Il ne fait plus nuit à 17h10. Je n'ai pas eu mon hiver. Alors maintenant j'attends le printemps.

"Berlin, dernière" c'est Berlin vu par les yeux d'une jeune Française qui s'y installe en 1987, écoeurée par la campagne où elle vit, par le vert, la nature. "La première fois que j'ai vu Berlin, de jour, j'ai cru me trouver transportée dans le Bronx, à la télévision. De grandes rues larges, des immeubles lépreux comme disent les reportages, gris, sales, marron, détruits. La fin du monde, Kreuzberg".
Adalbert Strasse, la rue de Kits Hilaire, où passait le Mur
Kreuzberg, un Berlin en pire ou en mieux. Un Berlin plus radical, plus dur encore. Le quartier bouclé lors de la visite de Reagan, les émeutes du 1er mai 1987. Protégé par le Mur. "Dehors, le monde, ses lois, ses mensonges. Dehors, le blanc, la face éteinte. Je veux rester à l'intérieur, du côté caché, à l'ombre du Mur." On finit par oublier qu'il existe autre chose. "On finit par croire notre normalité à nous universelle." La chute du Mur signifie la fin d'un monde, la fin du monde de Kits Hilaire, la fin d'un certain quartier. A la curiosité hébétée des citoyens de l'Est, venus "voir de leur yeux, si c'était vrai, s'ils pouvaient vraiment sortir et rentrer, juste voir de l'autre côté", se heurte la stupéfaction des habitants de Kreuzberg. "Il fallait y aller. Voir. Assister à ça, quelle que soit la douleur". Kreuzberg contre les"casseurs de Mur", contre les casseurs de rêve, contre les casseurs de cauchemar. Kreuzberg envahi, par les "touristes est-allemands" qui regardent avec de grands yeux la faune bigarrée du quartier.

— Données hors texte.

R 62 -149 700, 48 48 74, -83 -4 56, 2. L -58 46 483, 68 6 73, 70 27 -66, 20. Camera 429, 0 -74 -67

Alors pour Kits Hilaire, pour ceux qui restent encore, il faut partir. Ou reconstruire Kreuzberg ailleurs, "sous dôme, entouré d'un mur".
Ou monter un circuit touristique : "des autochtones simuleront une attaque de bus en règle, avec cocktails Molotov et lancement de pavés, des barricades, une mise à sac de magasins à laquelle le touriste pourra participer, quelques danses primitives punks, une voiture renversée". La fuite ou le folklore. La "normalité" qui déferle à Kreuzberg fait de ses habitants des marginaux, la minorité. "Presque comme ailleurs". Mais fuir n'est pas possible, quitter Berlin n'est plus possible. Certains partent, finissent toujours par revenir. D'autres ne supporteront pas que le Mur ouvre leur petit monde sur l'extérieur.
"La fin du Mur. La destruction de Kreuzberg; le passage obligatoire à l'âge adulte" conclut Kits Hilaire. La fin d'un monde violent mais protégé, la fin d'un quartier ravagé qui étouffe autant qu'il libère, la fin d'un certain romantisme noir la fin d'un certain Berlin.